I faced it on my own a few times in the recent weeks.

However, the number of support cases dropped significantly. I wonder if something was fixed or customers get used to live with it.

Cheers,
Jack

Hi everyone,

Thank you to those who uploaded further information to help us troubleshoot this problem.

@nick @jack we have not deployed any changes beyond additional diagnostics/monitoring that would solve the problem. Given that at this stage, we haven’t ruled out a browser issue, it’s possible that a recent change to Chrome/Firefox/etc. has improved the situation.

Unfortunately, we have not yet identified the root cause of the problem. Despite this, I want to provide an update on our on-going investigation.

As we analysed data from affected apps, we were able to identify cases where the problem was due to an issue in the app itself. This is a pertinent reminder that the generic nature of the error makes it hard to identify the source of the error. Cases where we identified bugs in the app were solved in collaboration with the app developer.

We re-investigated potential reliability issues with the CDN. We identified ~0.05% of requests failing after a HTTP 200 response with a ClientConnectionError. We do not believe this is the source of the problem, but are still investigating.

We also investigated the HAR files uploaded to us via the survey form. One file showed an interesting scenario of duplicate GET requests to the iframe. To dig into this further, we’re building further analytics to see if this is a regular occurrence. Further investigation of this clue is proceeding.

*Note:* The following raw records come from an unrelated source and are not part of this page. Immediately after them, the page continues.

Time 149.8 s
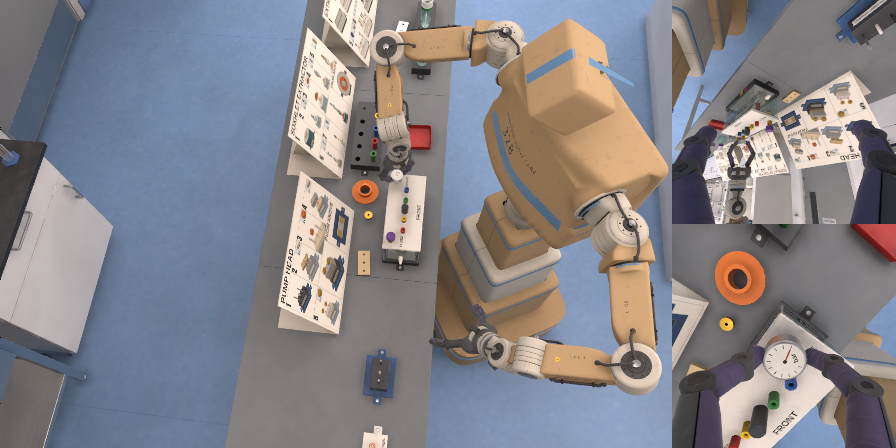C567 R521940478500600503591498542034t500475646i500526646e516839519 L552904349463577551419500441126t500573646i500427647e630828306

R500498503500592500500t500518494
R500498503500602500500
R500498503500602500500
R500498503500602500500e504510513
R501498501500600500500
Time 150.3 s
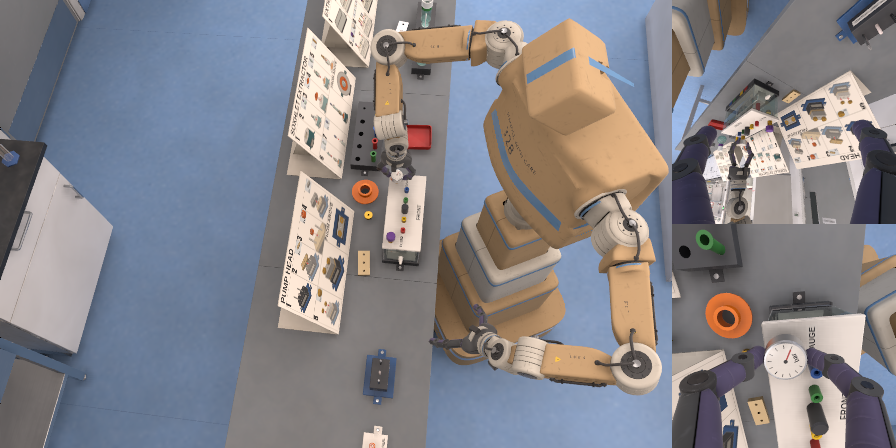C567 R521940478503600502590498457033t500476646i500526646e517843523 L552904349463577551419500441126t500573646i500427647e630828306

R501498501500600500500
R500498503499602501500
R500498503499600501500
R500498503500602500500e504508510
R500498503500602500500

If your app is still experiencing this problem, we encourage you to upload diagnostics for us to analyse at http://go.atlassian.com/connect-app-load-failure-survey. More information will increase the likelihood that we can identify a pattern of behaviour that leads to the root cause.

Thanks for your continued help in working to solve this problem for our shared customers.

Regards,
Joe Clark [Atlassian]

9 Likes

Thanks for the update Joe, greatly appreciated.

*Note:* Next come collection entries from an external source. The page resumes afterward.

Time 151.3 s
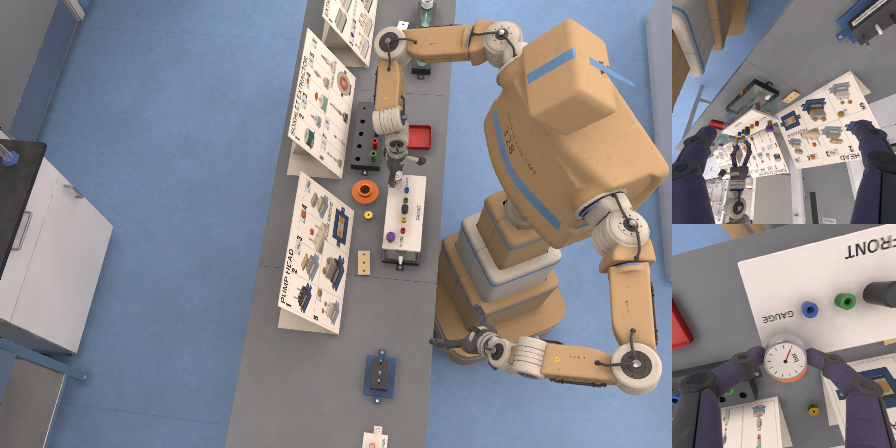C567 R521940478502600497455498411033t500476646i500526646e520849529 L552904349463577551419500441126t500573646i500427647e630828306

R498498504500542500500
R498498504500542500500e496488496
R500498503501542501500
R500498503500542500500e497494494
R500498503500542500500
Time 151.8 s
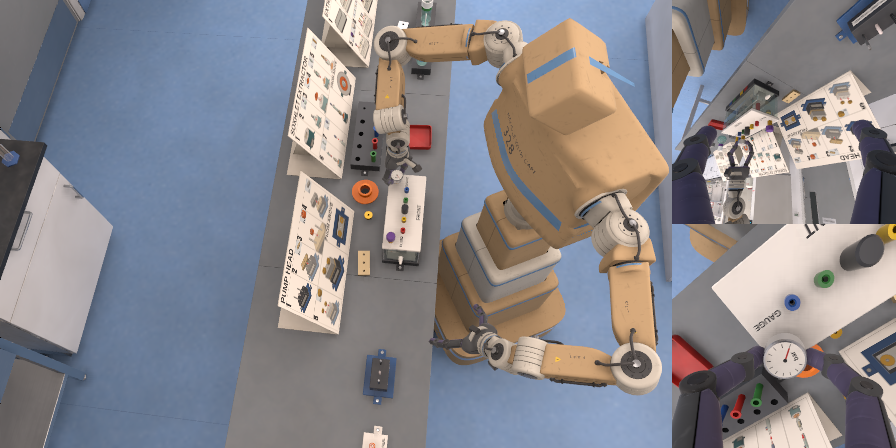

Late last year I reported an issue with links created by an app in Confluence break when the page hasn’t fully loaded (the user falls through to a JIRA page instead).
Could there be any relationship between that and this problem of intermittent iframe loading?
Support ticket reference is DEVHELP-5553

Hi @james.dellow,

Thanks for the extra info. I’ll get the team to take a look at DEVHELP-5553 and see if it’s related.

Thanks,
Joe.

Just to close the loop on my question, Atlassian support told me “it seems like it is unrelated to the problem you have shared. We believe this might be a problem with the JavaScript framework”

They are going to raise a public Atlassian Connect JS API ticket for it. I’ll share that when I have it, just in case anyone comes across this here.

1 Like

Is one of the symptoms of this the JWT token being expired?
I have one install where I saw this problem in the app’s log. When I proactivly asked the customer if they were experiencing problems, they told me, “We quite often receive what looks like a timeout” and provided this screenshot:

Hey James - I’ll follow up on your question with the engineering team. Thanks!

EDIT: Also, here is the issue that James mentioned: https://ecosystem.atlassian.net/browse/ACJS-1162

2 Likes

Further to my comment about the JWT token is expired, the customer followed up today in response to some troubleshooting questions and told me:

It may be coincidence but we haven’t observed this since uninstalling the following:

I had already tested my app and SubSpace Navigation being installed together and didn’t notice any issues. So just a coincidence?

I don’t know if they have other apps running on the page.